Exercise: verify that with $s$ a power of two, the optimal block size for the depth-aware version is $s \approx \sqrt{L/2}$, and that the total key-switch count at this optimum is at most $\sqrt{2d} + \log_2 d$.
Exercise: the depth-aware analysis above assumes $d = 2^k - 1$ for some $k$ (so that $L = d + 1$). Optimize the algorithm further for $d$ not of this form, where $L$ may be much larger than $d + 1$.

High-degree evaluation

For large $d$, monomial evaluation is numerically unstable: one of $c_n$ and $x^n$ can be very large while the other is very small, so the intermediate $c_n x^n$ products cannot be computed within CKKS's $\sim 2^{-40}$ precision. The fix is to switch to a well-conditioned basis.

The Chebyshev basis of the first kind on $[-2, 2]$ is the sequence $\{\tilde T_n\}_{n \ge 0}$ given by

$$ \tilde T_0 = 2,\quad \tilde T_1(x) = x,\quad \tilde T_{n+1}(x) = x\, \tilde T_n(x) - \tilde T_{n-1}(x), $$

obtained by rescaling the usual Chebyshev polynomials via $\tilde T_n(x) = 2\, T_n(x/2)$. The first few entries are

$$ \begin{aligned} \tilde T_0(x) &= 2, \\ \tilde T_1(x) &= x, \\ \tilde T_2(x) &= x^2 - 2, \\ \tilde T_3(x) &= x^3 - 3x, \\ \tilde T_4(x) &= x^4 - 4x^2 + 2, \\ \tilde T_5(x) &= x^5 - 5x^3 + 5x, \\ \tilde T_6(x) &= x^6 - 6x^4 + 9x^2 - 2, \\ \tilde T_7(x) &= x^7 - 7x^5 + 14x^3 - 7x, \end{aligned} $$

and so on. The relevant quantity for numerical stability is the intermediate product $c_n\, \tilde T_n(x)$, which is numerically stable on $[-2, 2]$ because both factors are bounded:

Paterson–Stockmeyer carries over to this basis because the $\tilde T_n$'s satisfy the product identity

$$ \tilde T_{m+n}(x) = \tilde T_m(x)\, \tilde T_n(x) - \tilde T_{|m-n|}(x). $$

The baby and giant steps become $\tilde T_1, \ldots, \tilde T_s$ and $\tilde T_s, \tilde T_{2s}, \ldots, \tilde T_{L/2}$, built via this identity with depth-balanced splits.

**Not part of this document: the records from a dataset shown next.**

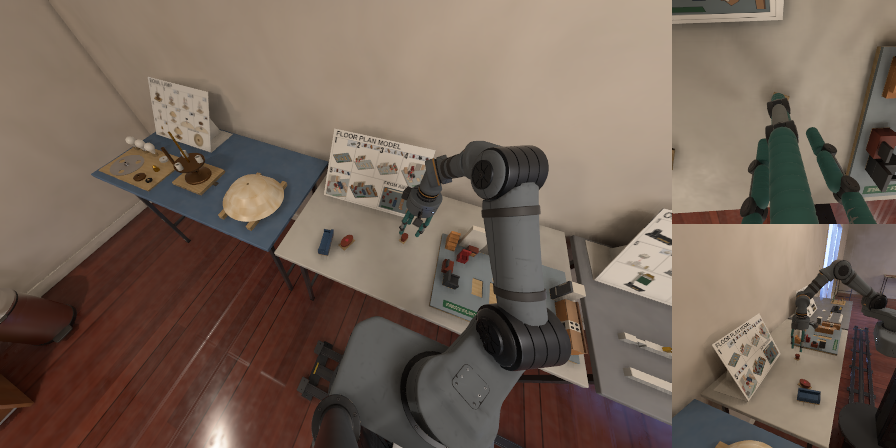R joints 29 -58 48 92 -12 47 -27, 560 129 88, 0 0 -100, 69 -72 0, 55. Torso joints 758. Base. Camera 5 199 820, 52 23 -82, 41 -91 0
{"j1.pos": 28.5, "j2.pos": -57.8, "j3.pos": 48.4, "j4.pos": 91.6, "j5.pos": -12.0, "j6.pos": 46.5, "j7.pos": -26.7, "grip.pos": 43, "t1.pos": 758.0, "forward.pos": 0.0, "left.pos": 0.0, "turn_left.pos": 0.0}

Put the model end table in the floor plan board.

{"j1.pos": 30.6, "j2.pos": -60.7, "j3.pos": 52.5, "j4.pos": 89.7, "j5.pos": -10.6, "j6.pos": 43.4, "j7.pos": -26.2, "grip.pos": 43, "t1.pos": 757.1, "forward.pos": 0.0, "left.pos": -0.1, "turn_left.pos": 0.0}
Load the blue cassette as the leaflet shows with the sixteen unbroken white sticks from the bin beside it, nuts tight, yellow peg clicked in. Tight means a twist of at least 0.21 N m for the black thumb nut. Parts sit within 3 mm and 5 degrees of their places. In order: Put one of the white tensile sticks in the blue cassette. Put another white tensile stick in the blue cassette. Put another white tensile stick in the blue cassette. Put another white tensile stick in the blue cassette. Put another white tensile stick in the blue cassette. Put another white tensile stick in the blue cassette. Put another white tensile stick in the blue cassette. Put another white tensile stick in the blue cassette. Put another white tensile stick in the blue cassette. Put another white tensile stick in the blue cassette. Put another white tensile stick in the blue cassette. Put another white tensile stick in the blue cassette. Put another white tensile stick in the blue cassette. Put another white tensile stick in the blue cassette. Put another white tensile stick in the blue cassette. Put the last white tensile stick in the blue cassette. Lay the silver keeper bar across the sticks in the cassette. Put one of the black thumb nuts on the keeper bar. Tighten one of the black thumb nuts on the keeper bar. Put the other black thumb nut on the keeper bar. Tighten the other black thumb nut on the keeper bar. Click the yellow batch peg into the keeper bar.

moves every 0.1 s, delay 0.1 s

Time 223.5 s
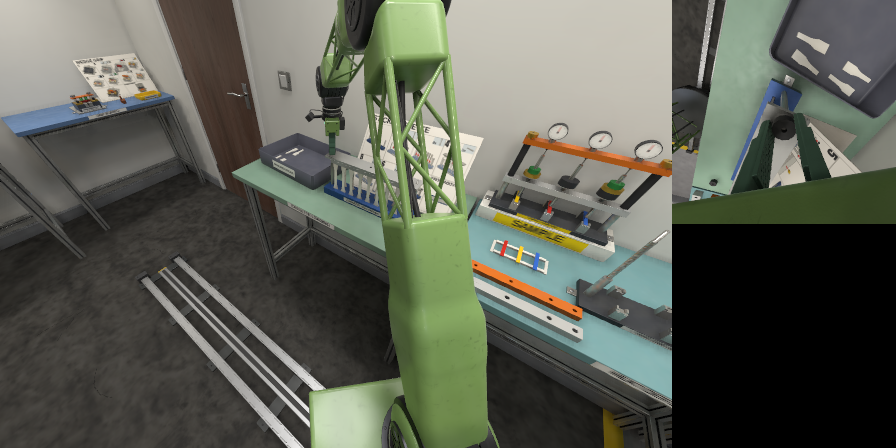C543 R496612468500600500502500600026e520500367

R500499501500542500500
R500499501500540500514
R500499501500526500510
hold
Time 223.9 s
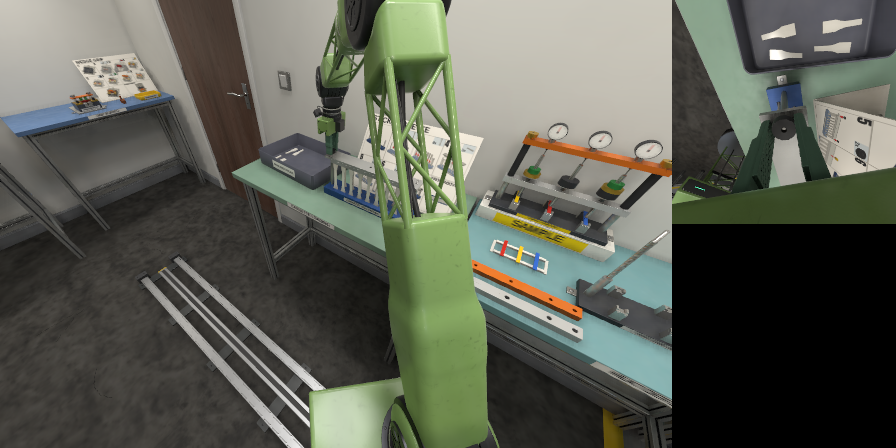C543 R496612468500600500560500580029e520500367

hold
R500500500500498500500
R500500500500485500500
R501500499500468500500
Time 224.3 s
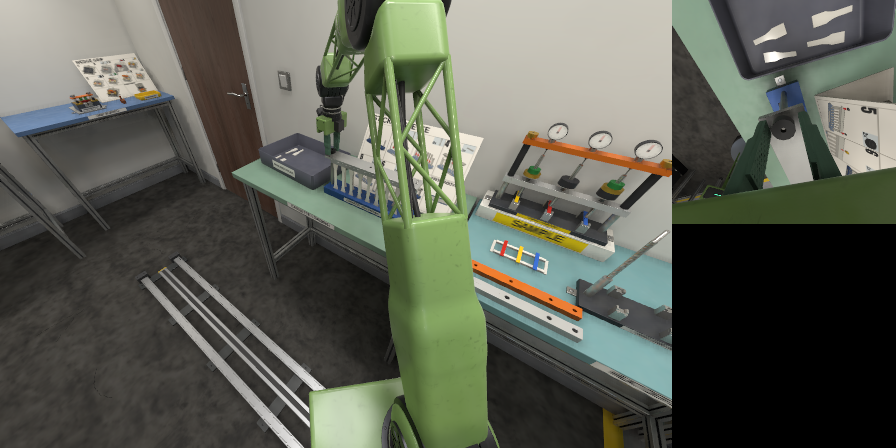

The recursive partition of $[0, d+1)$ is otherwise identical to the monomial case, but each split at $\tilde T_N$ now produces a cross-term that has to be absorbed into the lower-index coefficients:

$$ \sum_{n=N}^{2N-1} c_n\, \tilde T_n = \tilde T_N \cdot \Bigl(c_N + \sum_{j=1}^{N-1} c_{N+j}\, \tilde T_j\Bigr) - \sum_{j=1}^{N-1} c_{N+j}\, \tilde T_{N-j}. $$

The final negative sum has indices in $[1, N-1]$, which get folded into the existing coefficients of $\tilde T_1, \ldots, \tilde T_{N-1}$.

For example, for $d = 15$ with $s = 4$, the recursion produces the expansion

$$ \begin{aligned} p(x) =\;& \gamma_0 + \gamma_1 \tilde T_1 + \gamma_2 \tilde T_2 + \gamma_3 \tilde T_3 \\ &+ (\gamma_4 + \gamma_5 \tilde T_1 + \gamma_6 \tilde T_2 + \gamma_7 \tilde T_3)\, \tilde T_4 \\ &+ \bigl[(\gamma_8 + \gamma_9 \tilde T_1 + \gamma_{10} \tilde T_2 + \gamma_{11} \tilde T_3) + \bigl(\gamma_{12} + \gamma_{13} \tilde T_1 + (\gamma_{14} + \gamma_{15} \tilde T_1)\, \tilde T_2\bigr)\, \tilde T_4\bigr]\, \tilde T_8, \end{aligned} $$

where the $\gamma_i$ are linear combinations of the $c_j$:

$$ \begin{aligned} \gamma_0 &= c_0, \\ \gamma_1 &= c_1 - c_7 + c_9 - c_{15}, \\ \gamma_2 &= c_2 - c_6 + c_{10} - c_{14}, \\ \gamma_3 &= c_3 - c_5 + c_{11} - c_{13}, \\ \gamma_4 &= c_4 - c_{12}, \\ \gamma_5 &= c_5 - c_{11}, \\ \gamma_6 &= c_6 - c_{10}, \\ \gamma_7 &= c_7 - c_9, \\ \gamma_8 &= c_8, \\ \gamma_9 &= c_9 - c_{15}, \\ \gamma_{10} &= c_{10} - c_{14}, \\ \gamma_{11} &= c_{11} - c_{13}, \\ \gamma_{12} &= c_{12}, \\ \gamma_{13} &= c_{13} - c_{15}, \\ \gamma_{14} &= c_{14}, \\ \gamma_{15} &= c_{15}. \end{aligned} $$

The encrypted runtime and depth match the monomial case, up to the extra subtraction in each Chebyshev recursion step.

Note that this basis is only numerically stable on $[-2, 2]$: outside this range, $|\tilde T_n(x)|$ grows quickly with $n$. To evaluate a polynomial stably on a different interval, the input ciphertext should first be rescaled and shifted so that its slot values land in $[-2, 2]$.

Exercise: why not use the standard Chebyshev basis $T_n$ on $[-1, 1]$ instead of $\tilde T_n$ on $[-2, 2]$?

Per-slot evaluation

The coefficients $c_i$ in either algorithm above can be plaintext vectors with different values in different slots, since they only enter as plaintext–ciphertext multiplications. Thus, it is possible to run a different polynomial on each of the $32768$ slots of $\boxed{\mathbf{v}}$ in parallel; the runtime and depth are set by the largest degree across all slots.